Brexpiprazole (Rexulti)

Class

Second-generation (atypical) antipsychotic

Mechanism

Partial agonist at dopamine D2 and serotonin 5-HT1A receptors; antagonist at serotonin 5-HT2A and 5-HT2B receptors; may enhance prefrontal glutamatergic transmission via a dopamine D1 receptor-dependent mechanism

FDA-Approved Use

Schizophrenia, adjunctive treatment of major depressive disorder (MDD), agitation associated with dementia due to Alzheimer’s disease (AD)

Off-Label Use

Behavioral disturbances in traumatic brain injury (TBI), irritability and aggression in intellectual disability

Formulation

Oral tablets (0.25 mg, 0.5 mg, 1 mg, 2 mg, 3 mg, 4 mg)

Titration

0.5–1 mg p.o. daily; titrate every 1–2 weeks as tolerated

Dose Range

0.5–3 mg/day (for MDD adjunct or agitation in dementia); up to 4 mg/day for schizophrenia

Kinetics

Half-life ~91 hours; metabolized via CYP3A4 and CYP2D6; steady state reached in ~10–12 day

Common AEs

Weight gain, akathisia, somnolence, fatigue, agitation

Serious/Rare AEs

Extrapyramidal symptoms (EPS), impulse control disorders, neuroleptic malignant syndrome (NMS), orthostatic hypotension

Monitoring

Monitor weight, fasting glucose, lipids, and EPS every 3–6 months; consider behavioral monitoring for impulse dysregulation

Black Box Warning

Increased risk of mortality in elderly patients with dementia-related psychosis; increased risk of suicidal thoughts and behaviors in children, adolescents, and young adults with MDD

Considerations

Brexpiprazole may be preferred in patients at risk for metabolic complications due to its relatively favorable weight and metabolic profile compared to other antipsychotics.
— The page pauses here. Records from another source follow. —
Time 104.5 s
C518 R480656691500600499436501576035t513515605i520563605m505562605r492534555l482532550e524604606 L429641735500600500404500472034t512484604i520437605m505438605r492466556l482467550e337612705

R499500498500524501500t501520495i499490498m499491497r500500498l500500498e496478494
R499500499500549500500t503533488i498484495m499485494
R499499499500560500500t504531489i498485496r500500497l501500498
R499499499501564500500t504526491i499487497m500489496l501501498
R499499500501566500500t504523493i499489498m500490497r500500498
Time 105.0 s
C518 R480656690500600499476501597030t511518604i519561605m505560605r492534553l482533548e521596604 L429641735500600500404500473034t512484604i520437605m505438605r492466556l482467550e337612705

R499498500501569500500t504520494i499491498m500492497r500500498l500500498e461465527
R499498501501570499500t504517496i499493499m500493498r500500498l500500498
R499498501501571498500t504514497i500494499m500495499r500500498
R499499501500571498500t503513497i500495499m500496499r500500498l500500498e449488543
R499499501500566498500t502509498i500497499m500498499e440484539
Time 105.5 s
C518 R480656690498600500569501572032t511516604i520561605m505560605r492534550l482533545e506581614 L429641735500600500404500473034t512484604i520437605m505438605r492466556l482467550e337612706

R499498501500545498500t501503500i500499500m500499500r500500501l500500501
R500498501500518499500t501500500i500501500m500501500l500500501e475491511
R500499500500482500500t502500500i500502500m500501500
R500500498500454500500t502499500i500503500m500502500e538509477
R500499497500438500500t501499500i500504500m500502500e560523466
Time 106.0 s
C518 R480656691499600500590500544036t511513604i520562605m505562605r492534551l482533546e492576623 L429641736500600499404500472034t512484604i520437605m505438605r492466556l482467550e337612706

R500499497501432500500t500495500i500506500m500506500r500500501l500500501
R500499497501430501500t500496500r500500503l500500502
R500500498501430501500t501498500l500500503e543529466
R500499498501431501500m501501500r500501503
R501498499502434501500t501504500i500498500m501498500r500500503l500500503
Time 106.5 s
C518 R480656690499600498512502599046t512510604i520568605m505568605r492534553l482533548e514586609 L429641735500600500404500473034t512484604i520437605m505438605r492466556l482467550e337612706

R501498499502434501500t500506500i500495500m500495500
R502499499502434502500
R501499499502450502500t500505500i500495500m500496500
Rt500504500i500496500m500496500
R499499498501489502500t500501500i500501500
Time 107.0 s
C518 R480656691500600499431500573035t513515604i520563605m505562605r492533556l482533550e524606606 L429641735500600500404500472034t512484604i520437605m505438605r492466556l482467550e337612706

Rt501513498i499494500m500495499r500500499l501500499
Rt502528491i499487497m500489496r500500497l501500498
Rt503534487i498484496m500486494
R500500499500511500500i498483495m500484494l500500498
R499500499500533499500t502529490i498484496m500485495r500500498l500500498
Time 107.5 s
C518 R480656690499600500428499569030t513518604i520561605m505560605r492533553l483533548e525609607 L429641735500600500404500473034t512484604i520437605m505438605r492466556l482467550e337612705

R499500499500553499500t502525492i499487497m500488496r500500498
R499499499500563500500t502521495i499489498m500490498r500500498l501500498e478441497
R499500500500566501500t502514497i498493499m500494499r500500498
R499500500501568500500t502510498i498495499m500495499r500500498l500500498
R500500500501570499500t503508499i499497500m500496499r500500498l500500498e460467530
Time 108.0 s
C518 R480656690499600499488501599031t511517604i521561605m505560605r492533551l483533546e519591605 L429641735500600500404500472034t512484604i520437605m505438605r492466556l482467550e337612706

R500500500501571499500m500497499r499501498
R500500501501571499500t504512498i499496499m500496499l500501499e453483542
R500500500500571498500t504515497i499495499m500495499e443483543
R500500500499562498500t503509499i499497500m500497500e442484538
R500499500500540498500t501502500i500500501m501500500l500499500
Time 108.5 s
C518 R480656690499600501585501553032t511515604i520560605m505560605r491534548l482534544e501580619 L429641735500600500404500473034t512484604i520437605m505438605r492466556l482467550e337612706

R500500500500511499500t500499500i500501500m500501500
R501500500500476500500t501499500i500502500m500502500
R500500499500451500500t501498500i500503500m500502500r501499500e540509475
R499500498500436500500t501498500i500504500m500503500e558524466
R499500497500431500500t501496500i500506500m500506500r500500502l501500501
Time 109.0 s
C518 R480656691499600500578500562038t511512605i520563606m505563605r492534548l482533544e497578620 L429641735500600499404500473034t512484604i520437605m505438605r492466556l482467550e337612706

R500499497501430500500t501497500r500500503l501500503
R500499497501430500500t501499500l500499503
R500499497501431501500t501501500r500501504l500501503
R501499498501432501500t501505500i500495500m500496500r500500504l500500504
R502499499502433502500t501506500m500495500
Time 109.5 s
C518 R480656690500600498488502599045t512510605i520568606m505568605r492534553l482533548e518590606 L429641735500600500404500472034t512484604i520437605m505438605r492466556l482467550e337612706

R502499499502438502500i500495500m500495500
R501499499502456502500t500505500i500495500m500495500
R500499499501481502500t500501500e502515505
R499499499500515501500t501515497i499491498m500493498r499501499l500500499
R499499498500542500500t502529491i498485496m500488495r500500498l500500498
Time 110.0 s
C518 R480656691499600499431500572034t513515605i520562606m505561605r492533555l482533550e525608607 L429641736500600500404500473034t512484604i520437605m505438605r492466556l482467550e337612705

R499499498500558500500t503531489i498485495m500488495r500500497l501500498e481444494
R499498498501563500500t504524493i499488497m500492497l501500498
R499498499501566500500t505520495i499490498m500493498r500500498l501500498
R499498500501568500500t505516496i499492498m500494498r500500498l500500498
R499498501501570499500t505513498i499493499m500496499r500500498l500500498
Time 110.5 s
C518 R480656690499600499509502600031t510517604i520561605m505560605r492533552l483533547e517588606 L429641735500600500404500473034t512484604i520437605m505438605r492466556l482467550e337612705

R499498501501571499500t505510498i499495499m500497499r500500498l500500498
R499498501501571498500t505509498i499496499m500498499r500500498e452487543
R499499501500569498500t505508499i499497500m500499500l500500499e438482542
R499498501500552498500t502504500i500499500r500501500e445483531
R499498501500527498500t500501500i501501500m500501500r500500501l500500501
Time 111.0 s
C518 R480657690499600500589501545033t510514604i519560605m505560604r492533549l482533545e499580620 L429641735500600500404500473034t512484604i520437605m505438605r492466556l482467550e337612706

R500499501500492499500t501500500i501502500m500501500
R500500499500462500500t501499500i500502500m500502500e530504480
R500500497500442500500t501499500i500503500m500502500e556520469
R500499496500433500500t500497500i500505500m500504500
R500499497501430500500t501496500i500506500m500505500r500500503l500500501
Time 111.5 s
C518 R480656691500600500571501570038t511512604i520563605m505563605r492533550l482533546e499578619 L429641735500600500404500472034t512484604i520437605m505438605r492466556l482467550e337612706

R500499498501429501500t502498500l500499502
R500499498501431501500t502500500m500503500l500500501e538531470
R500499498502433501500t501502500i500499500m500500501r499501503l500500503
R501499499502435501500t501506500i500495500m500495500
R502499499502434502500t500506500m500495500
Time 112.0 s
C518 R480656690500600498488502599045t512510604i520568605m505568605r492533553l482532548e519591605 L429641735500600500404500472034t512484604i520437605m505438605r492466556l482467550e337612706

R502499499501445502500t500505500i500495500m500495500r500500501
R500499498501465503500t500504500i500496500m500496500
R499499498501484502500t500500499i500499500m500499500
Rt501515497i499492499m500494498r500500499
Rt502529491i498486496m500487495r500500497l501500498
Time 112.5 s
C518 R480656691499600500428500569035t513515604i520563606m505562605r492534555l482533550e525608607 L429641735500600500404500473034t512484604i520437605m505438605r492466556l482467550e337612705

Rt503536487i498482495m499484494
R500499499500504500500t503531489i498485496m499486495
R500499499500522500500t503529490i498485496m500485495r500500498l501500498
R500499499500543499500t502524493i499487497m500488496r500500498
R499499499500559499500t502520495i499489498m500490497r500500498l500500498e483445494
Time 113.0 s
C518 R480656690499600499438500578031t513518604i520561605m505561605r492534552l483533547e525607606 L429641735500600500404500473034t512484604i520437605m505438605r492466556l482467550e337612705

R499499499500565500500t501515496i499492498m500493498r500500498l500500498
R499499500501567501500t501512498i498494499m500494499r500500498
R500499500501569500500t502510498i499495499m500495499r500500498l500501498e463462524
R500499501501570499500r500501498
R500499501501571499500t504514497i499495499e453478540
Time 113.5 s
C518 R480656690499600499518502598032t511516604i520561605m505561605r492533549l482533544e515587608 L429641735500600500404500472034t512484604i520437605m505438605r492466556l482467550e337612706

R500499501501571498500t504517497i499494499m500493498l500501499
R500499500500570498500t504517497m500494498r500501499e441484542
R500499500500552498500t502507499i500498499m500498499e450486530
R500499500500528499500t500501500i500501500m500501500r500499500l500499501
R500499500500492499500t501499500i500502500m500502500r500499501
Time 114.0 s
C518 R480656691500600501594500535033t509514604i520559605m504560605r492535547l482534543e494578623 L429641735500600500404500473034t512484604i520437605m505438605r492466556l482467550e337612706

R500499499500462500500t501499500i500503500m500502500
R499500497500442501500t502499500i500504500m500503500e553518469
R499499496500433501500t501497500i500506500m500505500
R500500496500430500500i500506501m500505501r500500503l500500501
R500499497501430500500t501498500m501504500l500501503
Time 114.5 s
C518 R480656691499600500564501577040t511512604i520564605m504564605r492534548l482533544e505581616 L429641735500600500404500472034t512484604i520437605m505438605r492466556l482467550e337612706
While FDA-approved for agitation in Alzheimer’s disease (AD), it still carries the class-wide warning for increased mortality in elderly patients with dementia-related psychosis and should be used cautiously. Preliminary evidence suggests it may reduce behavioral disturbances in patients with traumatic brain injury (TBI) or intellectual disability, though data remain limited. Clinicians should monitor for activation symptoms, including akathisia or agitation, and assess for impulse control problems, particularly in patients with a prior history of behavioral dysregulation.